Several times the mother would display her tail, indicating a deep dive for her.  These dives can last up to 20 minutes, while she leaves her calf on the surface to “play” among the boats.  The calf is curious, but unable make the deep dive.  She leaves it on the surface where she knows it will be safe.



 While whales are the main draw, we also saw a good selection of seabirds, most of which are too fast to capture with a camera.  Puffins, Phalarope’s and Shearwaters are not unusual to see.  Most of these birds are pelagic, spending their entire lives at sea, except to return to specific places to breed.

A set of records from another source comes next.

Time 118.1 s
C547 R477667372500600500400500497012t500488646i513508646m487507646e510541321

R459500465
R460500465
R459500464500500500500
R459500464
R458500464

Another fish we saw as an Ocean Sunfish, or Mola mola.  This is one of the heaviest bone fish in the world.  The specimen we saw weighed around 500 pounds.  There are often taken for sharks, as the display one dorsal fin, rolling onto their side, as they approach the surface.  This one hung around a while so we could take our fill of photos.



Leaving the mother and calf to be enjoyed by the other tours, we returned to port happy with our morning of whale watching.